After I made Lovur I experimented with some HTML5 frameworks for game development. I have always liked writing games but I’ve normally got stuck somewhere in sprite-handling routines and level editors but with these tools it was amazingly simple to prototype games.
Using the MellonJs HTML5 engine I prototyped two simple games in a few hours. That’s two playable games. I was intrigued by the efficiency of developing and of course I tried the games using Cordova on a recent Android phone and I got disappointed.

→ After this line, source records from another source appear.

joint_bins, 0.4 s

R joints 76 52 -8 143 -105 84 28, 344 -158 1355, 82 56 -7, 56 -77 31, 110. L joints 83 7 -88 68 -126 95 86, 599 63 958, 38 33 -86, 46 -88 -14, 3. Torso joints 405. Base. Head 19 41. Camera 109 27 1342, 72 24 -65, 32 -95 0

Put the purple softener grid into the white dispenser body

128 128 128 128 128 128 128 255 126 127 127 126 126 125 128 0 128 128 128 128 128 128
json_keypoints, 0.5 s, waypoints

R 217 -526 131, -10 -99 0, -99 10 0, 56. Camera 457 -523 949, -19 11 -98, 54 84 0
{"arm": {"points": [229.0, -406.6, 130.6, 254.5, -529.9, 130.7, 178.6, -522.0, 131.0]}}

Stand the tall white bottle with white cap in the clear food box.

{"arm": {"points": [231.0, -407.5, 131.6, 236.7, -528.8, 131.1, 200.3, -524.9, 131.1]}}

As nice and fast it was to develop in this environment the results on smartphone were quite bad.
I tried both games both using Cordova and also using crosswalk and CocoonJS for greater speed. I also tried re-implementing both games using Phaser (remember that I’m still writing about small prototypes of games).
To sum it up. Both games where jerky as normal Cordova builds, not reaching anywhere near 60 fps. With Crosswalk and CocoonJS they were playable, but at a high cost in file size and then just barely playable. I figured that if I would add any logic the playability would suffer. So I tried LibGDX.
I implemented both prototypes in LibGDX, this time taking a bit longer time than the HTML5 variants of course but with more control. The results where really smooth (I only tried on Android) and the development environment quite nice so I decided to continue working on the games a bit. After all, I have a few game ideas I would like to implement, but before I can do that I have to learn. Fallur is a place for me to learn.
I released it before christmas 2014, a bit ahead of time. The game isn’t ready, but it is playable (well, up to level 20, then it gets a bit too hard.. and perhaps a bit boring). I rushed it out since I had made a christmas theme for the game. The game will be re-themed later on and the game play will evolve.
As I am only doing this for my own sake and for learning I have no problem releasing an unfinished product on the world like this. Also, that is the reason the game is only available on Android. I will be updating it and that is simple and fast on Google Play. Also, as I will be evolving the game play and graphics (experimenting) I don’t have time to maintain different versions for different platforms even if the very nice LibGDX would make that possible.
Anyhow, I hope someone is enjoying the game despite it being in the state it is 🙂
There is so much in a picture and a message.
I’ve run two ads on Facebook. One for End and one for Supernatural Temptation. The one for End is getting alot of plays while the otherone isn’t. End is targetted at people with complicated relation status and has a picture that is clearly pointing at marriage issues (the same as below in the soundcloud image)
The one for supernatural was pointed to general hipsters that like independent music with an image that really conveys no message at all. It shouldn’t have come as a surprise that the ad for Supernatural was basically just waste of money as it did’t engage the viewer.
Lesson learned: There is no shortcut to real plays.